Orthogonal sets

Printable View

November 26th 2011, 01:22 PM
icanc

Orthogonal sets

Is it possible to find a orthogonal set that is not linearly independent?
November 26th 2011, 10:14 PM
FernandoRevilla

Re: Orthogonal sets

Quote:

Originally Posted by icanc

Is it possible to find a orthogonal set that is not linearly independent?

An orthogonal subset $S$ of an euclidean space is not linearly independent if and only if $0\in S$ .
November 27th 2011, 05:39 AM
HallsofIvy

Re: Orthogonal sets

More generally, if $v_1, v_2, v_3, ..., v_n$ are orthogonal vectors in an inner product space (we need the inner product to be able to define "orthogonal"), let $a_1v_+ a_2v_2+ a_3v_3+ \cdot\cdot\cdot+ a_nv_n= 0$ be a linear combination of the vectors that is equal to the 0 vector. Take the inner product of both sides of that with each vector in turn.

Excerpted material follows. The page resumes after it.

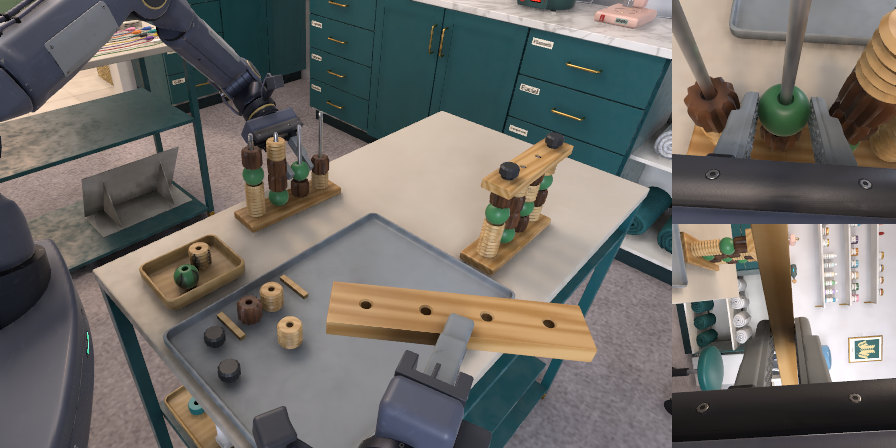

For example, the inner product of each side with [itex]v_1[/tex] would be $v_1\cdot(a_1v_1+ a_2v_2+ a_3v_3+ \cdot\cdot\cdot+ a_nv_n)= a_1v_1\cdot v_1+ a_2v_1\cdot v_2+ a_3\v_1\cdot v_3+ \cdot\cdot\cdot+ a_nv_1\cdot v_n v_1\cdot 0$ . The right side is obviously 0 while on the left side, every product except [itex]v_1\cdot\v_1[/itex] is 0. You did not say "orthonormal" so we cannot assume $v_1\cdot v_1= 1$ but it is some non-zero number (as FernandoRevill says, assuming the set does NOT contain the 0 vector), p, so we have $a_1p= 0$ and must conclude that $a_1= 0$ .
November 27th 2011, 10:20 AM
icanc

Re: Orthogonal sets

I am still a little confused. So, let's say that $v_1=$ [3, 1, 1], $v_2=$ [-1, 2, 1], and $v_3$ = [-1/2, -2, 7/2]. They are all orthogonal, I checked. Could you give me a similar example that would make the set not linearly independent?
November 27th 2011, 10:54 AM
Deveno

Re: Orthogonal sets

sure, just add the 0-vector [0,0,0].

the point being, if we have an orthogonal set in R^3 that is all non-zero vectors, say v1,v2,v3. then consider any linear combination:

u = av1 + bv2 + cv3. if this is 0, then <v1,u> = 0, since <v1,0> = 0 (here <x,y> is just the dot product in R^3).

but <v1,u> = <v1,av1> + <v1,bv2> + <v1,cv3> = a<v1,v1> + b<v1,v2> + c<v1,v3> = a<v1,v1> (by orthogonality).

but since <v1,v1> is not 0 (because v1 is not 0), we must have a = 0.

now show that <v2,u> = 0 implies b = 0, and that <v3,u> = 0 implies c = 0, showing {v1,v2,v3} is linearly independent.

the only assumption we make is that none of the v's are 0-vectors, so any orthogonal set of non-zero vectors in R^3 is linearly independent.
November 27th 2011, 11:12 AM
icanc

Re: Orthogonal sets

Quote:

Originally Posted by Deveno

sure, just add the 0-vector [0,0,0].

the point being, if we have an orthogonal set in R^3 that is all non-zero vectors, say v1,v2,v3. then consider any linear combination:

u = av1 + bv2 + cv3. if this is 0, then <v1,u> = 0, since <v1,0> = 0 (here <x,y> is just the dot product in R^3).

but <v1,u> = <v1,av1> + <v1,bv2> + <v1,cv3> = a<v1,v1> + b<v1,v2> + c<v1,v3> = a<v1,v1> (by orthogonality).

but since <v1,v1> is not 0 (because v1 is not 0), we must have a = 0.

now show that <v2,u> = 0 implies b = 0, and that <v3,u> = 0 implies c = 0, showing {v1,v2,v3} is linearly independent.

the only assumption we make is that none of the v's are 0-vectors, so any orthogonal set of non-zero vectors in R^3 is linearly independent.

Thanks a lot, this helps a ton. One more question. Does adding the zero vector still make the set orthogonal?
November 27th 2011, 11:49 AM
Deveno

Re: Orthogonal sets

yes, because the 0-vector is orthogonal to every other vector.
November 27th 2011, 12:21 PM
icanc

Re: Orthogonal sets

Quote:

Originally Posted by Deveno

yes, because the 0-vector is orthogonal to every other vector.

Got it, thanks again.